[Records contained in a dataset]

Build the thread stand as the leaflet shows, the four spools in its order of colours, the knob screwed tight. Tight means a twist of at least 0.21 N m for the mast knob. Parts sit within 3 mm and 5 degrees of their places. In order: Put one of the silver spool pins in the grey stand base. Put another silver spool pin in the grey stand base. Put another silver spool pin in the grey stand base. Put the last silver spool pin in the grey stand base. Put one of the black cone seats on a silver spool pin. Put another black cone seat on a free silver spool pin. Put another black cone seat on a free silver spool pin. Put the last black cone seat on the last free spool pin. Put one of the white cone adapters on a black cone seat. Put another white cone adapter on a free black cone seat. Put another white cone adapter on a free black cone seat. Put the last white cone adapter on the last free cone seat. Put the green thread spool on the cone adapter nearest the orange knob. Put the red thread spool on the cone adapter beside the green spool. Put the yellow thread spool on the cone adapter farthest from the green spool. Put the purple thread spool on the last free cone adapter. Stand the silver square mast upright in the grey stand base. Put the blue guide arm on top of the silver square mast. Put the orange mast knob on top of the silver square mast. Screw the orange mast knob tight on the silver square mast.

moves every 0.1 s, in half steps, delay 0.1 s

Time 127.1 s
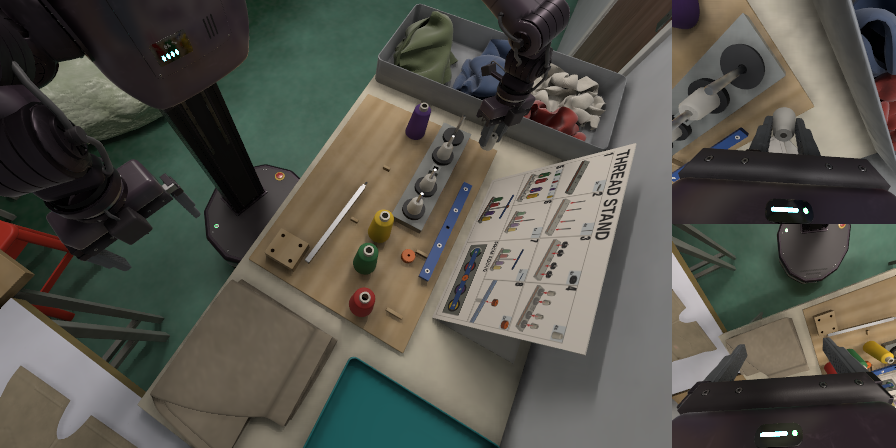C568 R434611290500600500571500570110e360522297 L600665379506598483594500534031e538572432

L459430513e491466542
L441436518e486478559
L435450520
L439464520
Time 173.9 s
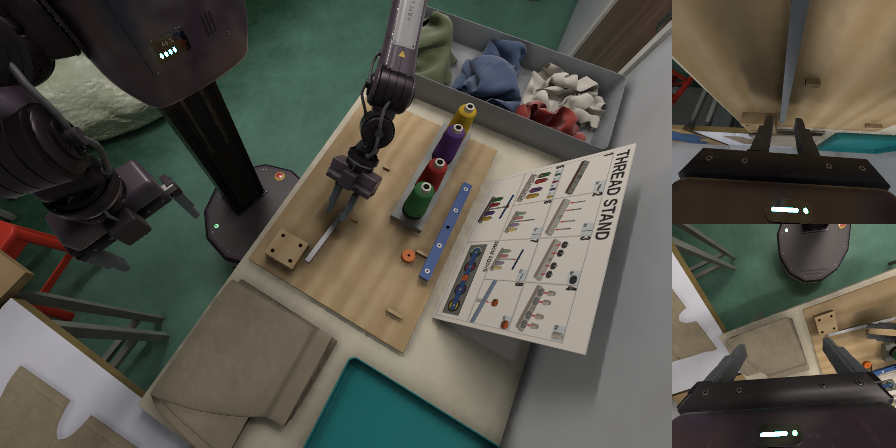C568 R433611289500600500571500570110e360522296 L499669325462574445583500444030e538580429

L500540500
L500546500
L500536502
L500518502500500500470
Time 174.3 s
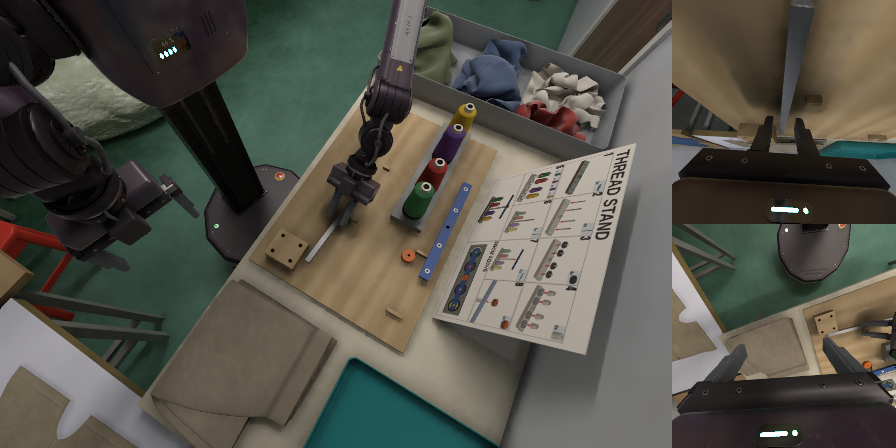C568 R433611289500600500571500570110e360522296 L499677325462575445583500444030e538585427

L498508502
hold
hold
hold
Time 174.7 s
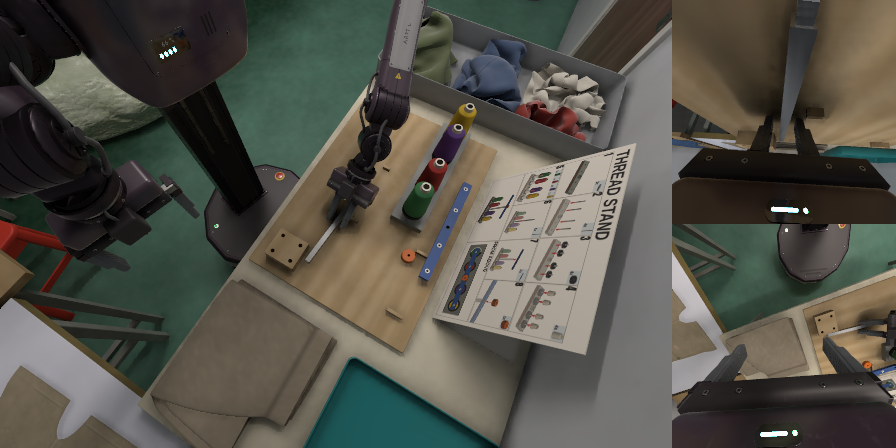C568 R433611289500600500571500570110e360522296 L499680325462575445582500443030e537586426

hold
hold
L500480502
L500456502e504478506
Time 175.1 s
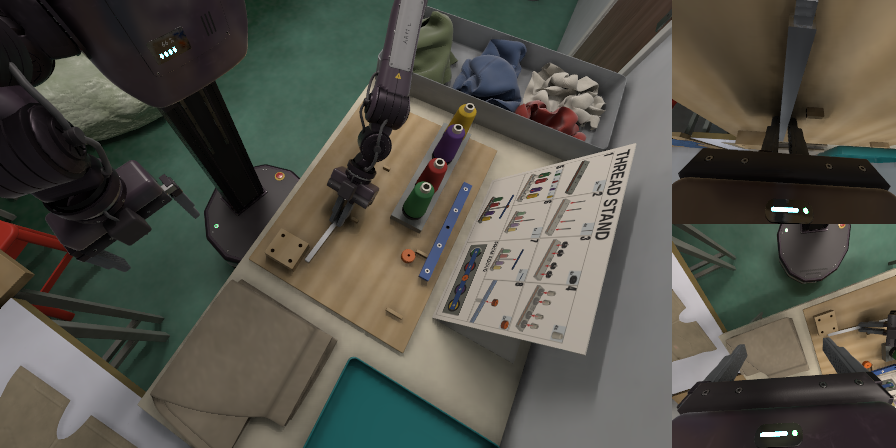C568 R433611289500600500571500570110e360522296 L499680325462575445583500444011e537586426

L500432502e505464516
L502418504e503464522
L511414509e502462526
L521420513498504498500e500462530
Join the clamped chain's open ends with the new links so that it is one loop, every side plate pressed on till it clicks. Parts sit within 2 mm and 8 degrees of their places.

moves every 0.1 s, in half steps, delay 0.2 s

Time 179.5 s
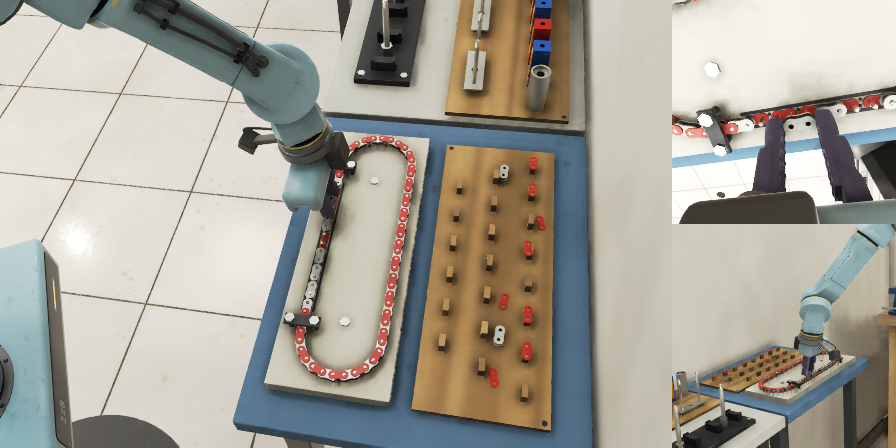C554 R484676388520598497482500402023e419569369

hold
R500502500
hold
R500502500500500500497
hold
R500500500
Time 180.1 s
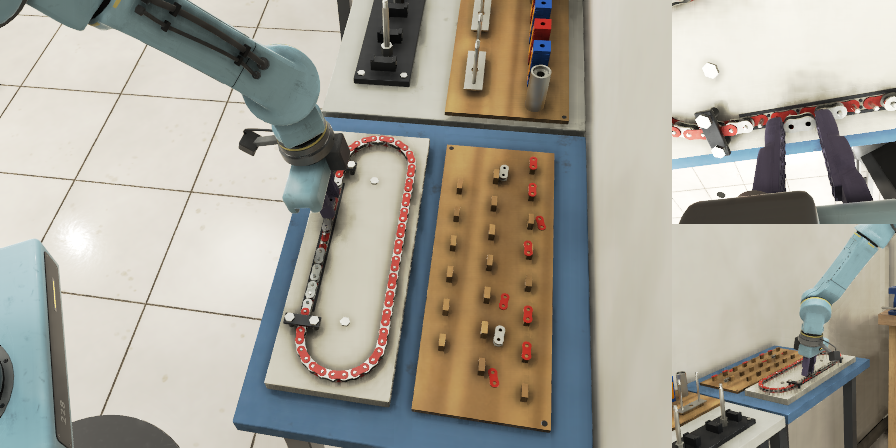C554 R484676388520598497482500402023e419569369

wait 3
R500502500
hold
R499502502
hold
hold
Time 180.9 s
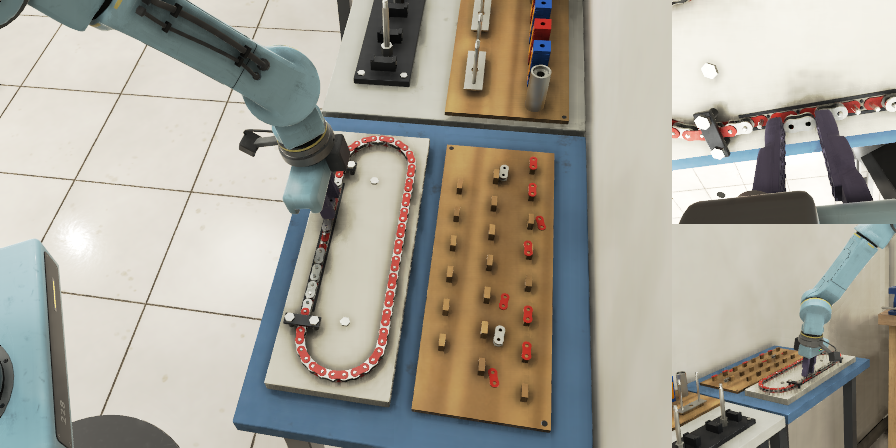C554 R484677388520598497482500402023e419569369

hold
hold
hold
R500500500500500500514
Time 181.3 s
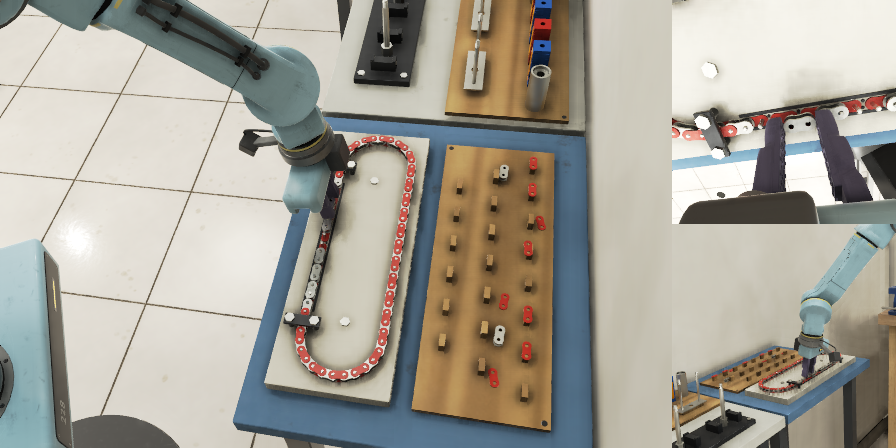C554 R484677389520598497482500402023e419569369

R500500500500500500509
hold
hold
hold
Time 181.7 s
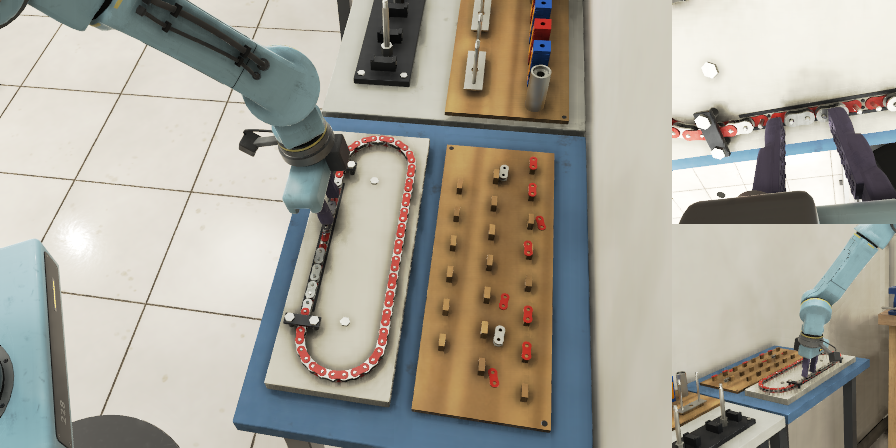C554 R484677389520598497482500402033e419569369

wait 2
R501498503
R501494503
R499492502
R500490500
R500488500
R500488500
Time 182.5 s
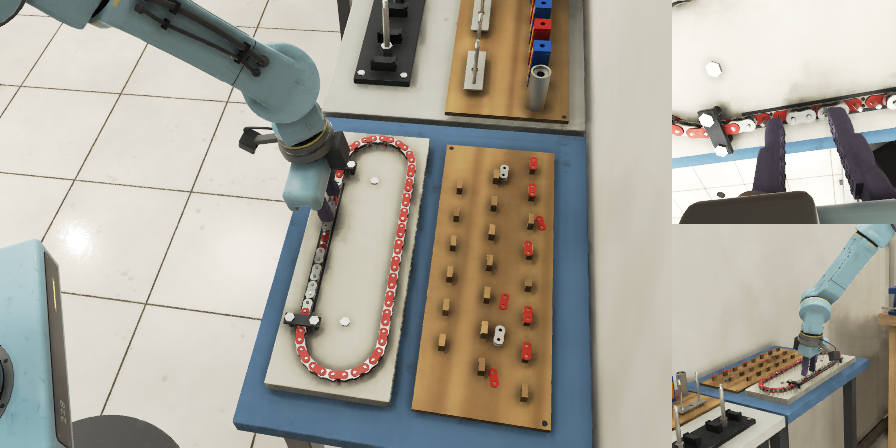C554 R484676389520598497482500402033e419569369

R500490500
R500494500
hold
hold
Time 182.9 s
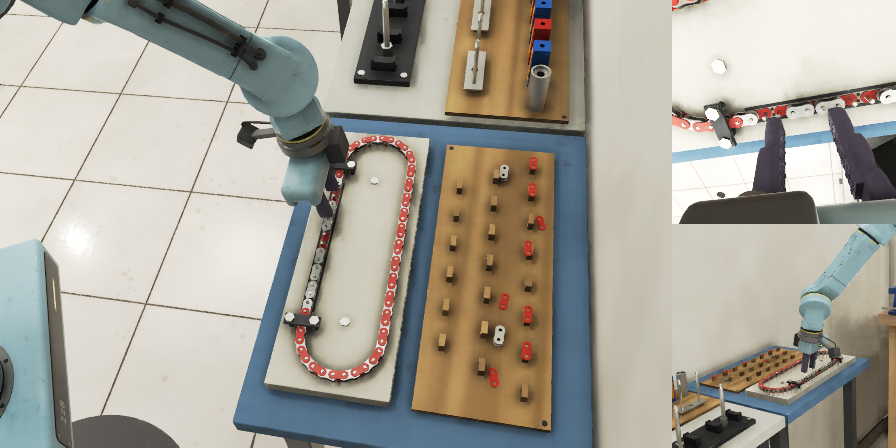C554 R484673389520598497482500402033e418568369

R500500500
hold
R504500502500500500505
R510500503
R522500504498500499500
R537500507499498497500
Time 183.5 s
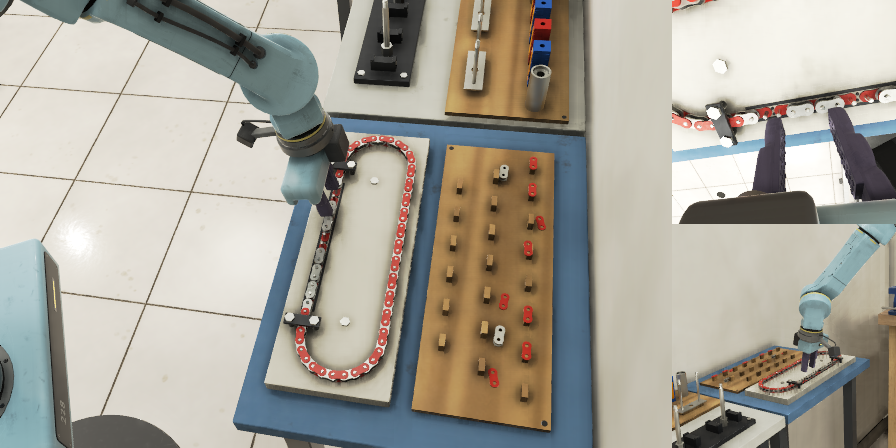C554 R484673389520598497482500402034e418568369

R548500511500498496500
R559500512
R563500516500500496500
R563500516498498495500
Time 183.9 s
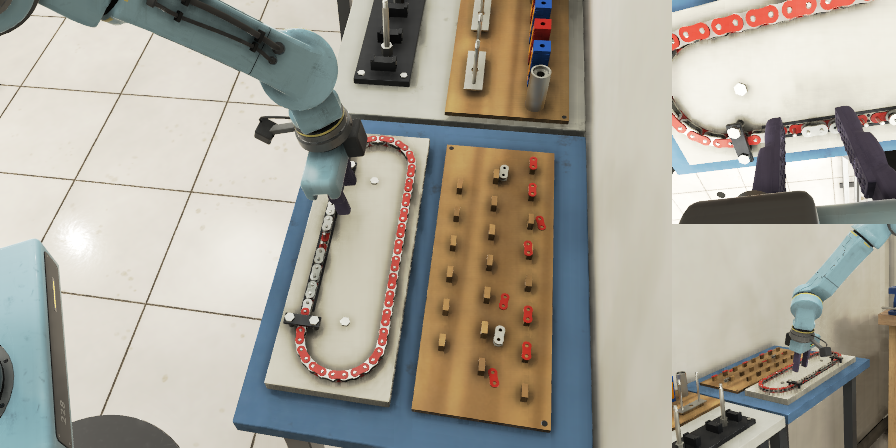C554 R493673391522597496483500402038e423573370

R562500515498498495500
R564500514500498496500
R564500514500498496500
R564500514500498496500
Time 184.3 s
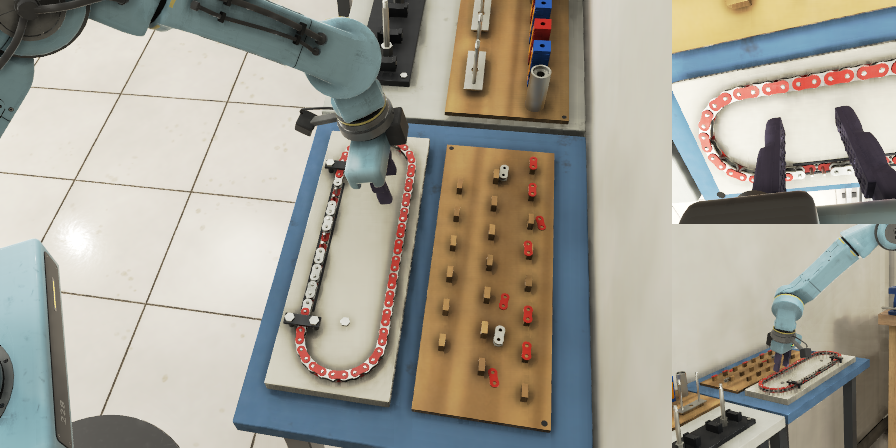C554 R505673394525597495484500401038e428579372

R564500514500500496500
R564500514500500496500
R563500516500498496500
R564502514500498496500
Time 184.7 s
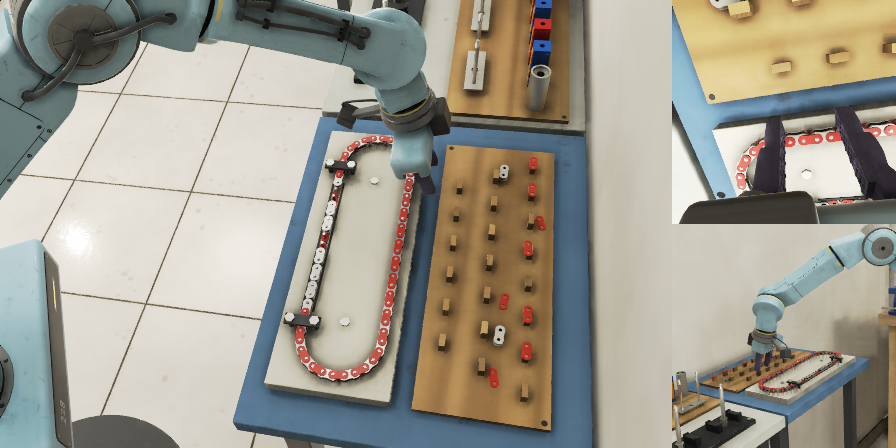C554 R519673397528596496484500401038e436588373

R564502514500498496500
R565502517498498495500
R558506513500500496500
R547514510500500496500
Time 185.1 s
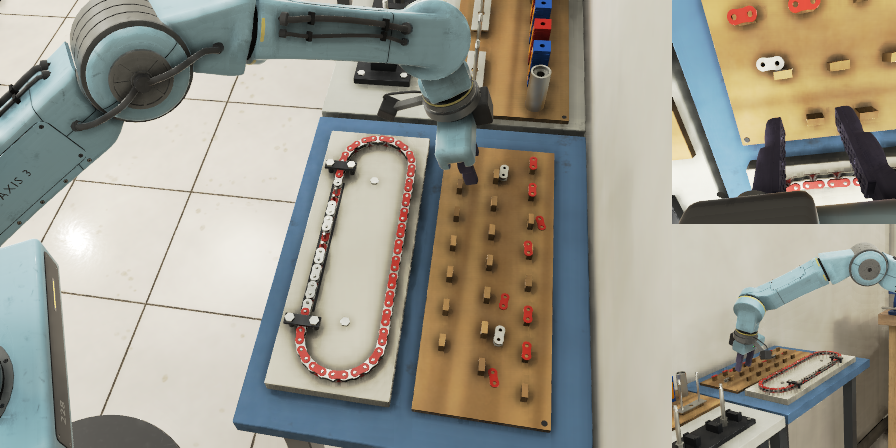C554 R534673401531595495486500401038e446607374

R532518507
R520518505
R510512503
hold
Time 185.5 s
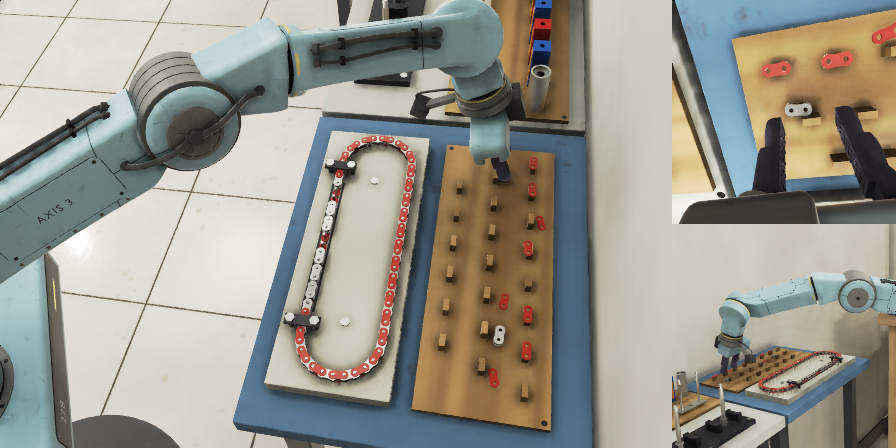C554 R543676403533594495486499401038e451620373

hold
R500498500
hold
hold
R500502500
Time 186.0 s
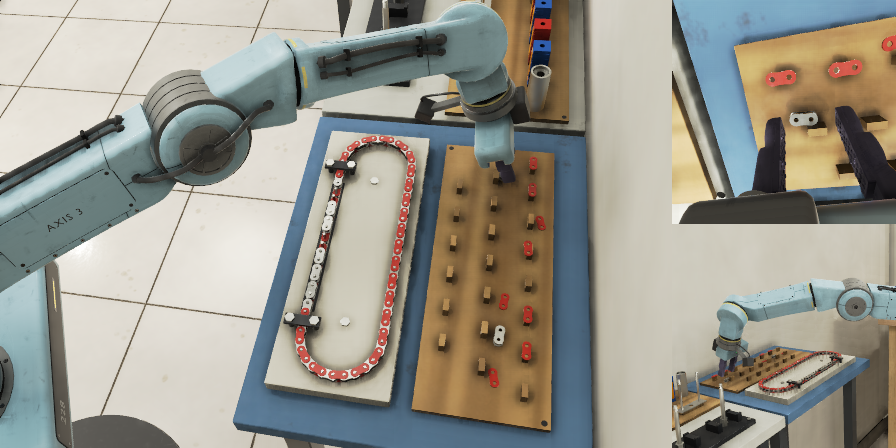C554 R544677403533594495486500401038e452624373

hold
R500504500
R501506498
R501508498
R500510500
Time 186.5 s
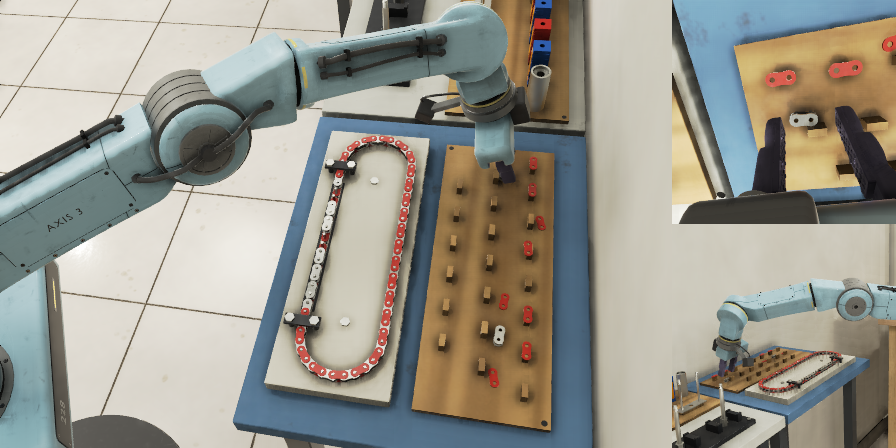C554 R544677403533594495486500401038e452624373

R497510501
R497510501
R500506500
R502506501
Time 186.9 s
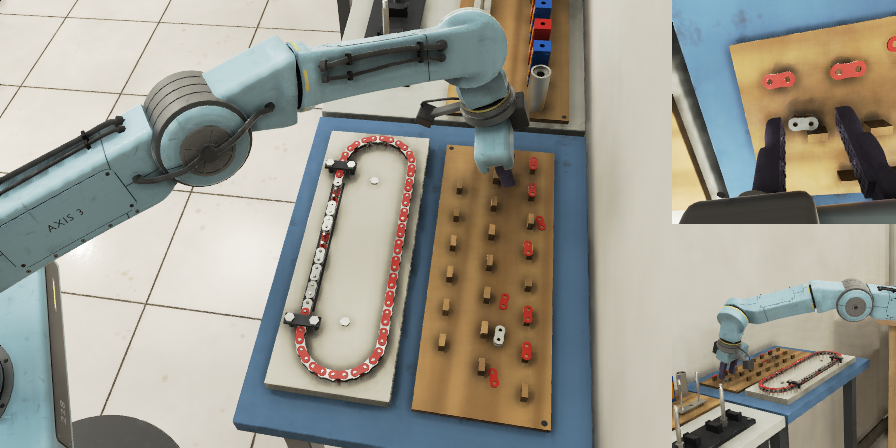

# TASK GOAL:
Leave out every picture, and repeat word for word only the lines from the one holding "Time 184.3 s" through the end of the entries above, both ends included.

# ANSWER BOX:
Time 184.3 s
C554 R505673394525597495484500401038e428579372

R564500514500500496500
R564500514500500496500
R563500516500498496500
R564502514500498496500
Time 184.7 s
C554 R519673397528596496484500401038e436588373

R564502514500498496500
R565502517498498495500
R558506513500500496500
R547514510500500496500
Time 185.1 s
C554 R534673401531595495486500401038e446607374

R532518507
R520518505
R510512503
hold
Time 185.5 s
C554 R543676403533594495486499401038e451620373

hold
R500498500
hold
hold
R500502500
Time 186.0 s
C554 R544677403533594495486500401038e452624373

hold
R500504500
R501506498
R501508498
R500510500
Time 186.5 s
C554 R544677403533594495486500401038e452624373

R497510501
R497510501
R500506500
R502506501
Time 186.9 s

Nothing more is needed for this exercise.